La cattiva notizia per coloro la cui soluzione preferita ai primi buchi neri massicci risiede in modalità alternative di rapida crescita: il toro, e per estensione il meccanismo di alimentazione di questo primissimo quasar, sembra essere lo stesso delle sue controparti più moderne. L’unica differenza è quella che nessun modello di rapida crescita iniziale dei quasar aveva previsto: una temperatura della polvere leggermente più alta, circa un centinaio di Kelvin più calda dei 1.300 K riscontrati per la polvere più calda nei quasar meno distanti.

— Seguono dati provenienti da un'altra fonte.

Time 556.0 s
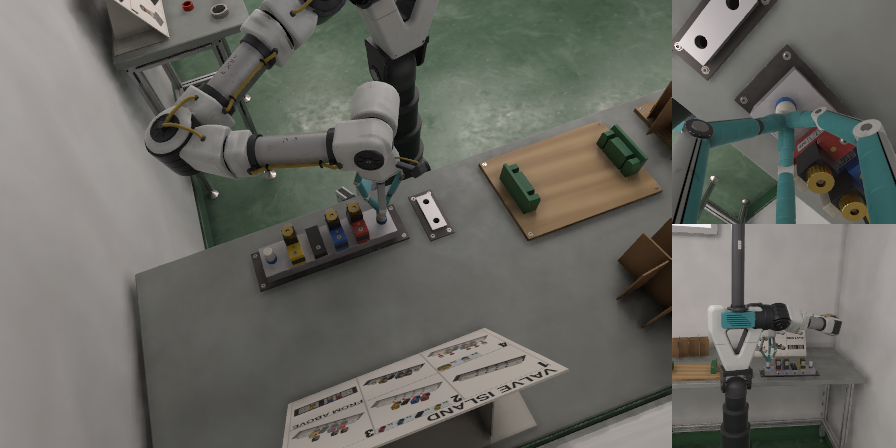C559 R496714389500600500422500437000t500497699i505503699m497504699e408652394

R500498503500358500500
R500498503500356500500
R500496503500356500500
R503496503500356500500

La parte dello spettro con lunghezze d’onda più corte, dominata dalle emissioni dello stesso disco di accrescimento, mostra che per noi osservatori distanti, la luce del quasar non è attenuata da più polvere del solito. Anche le argomentazioni secondo cui forse stiamo semplicemente sopravvalutando le masse dei primi buchi neri a causa della polvere aggiuntiva non sono la soluzione.

I primi quasar sono “sorprendentemente normali”

Anche la regione a linea larga del quasar, dove grumi di gas orbitano attorno al buco nero a velocità prossime a quella della luce, consentendo deduzioni sulla massa del buco nero e sulla densità e ionizzazione della materia circostante, appare normale. In quasi tutte le proprietà deducibili dallo spettro, J1120+0641 non è diverso dai quasar dei tempi successivi.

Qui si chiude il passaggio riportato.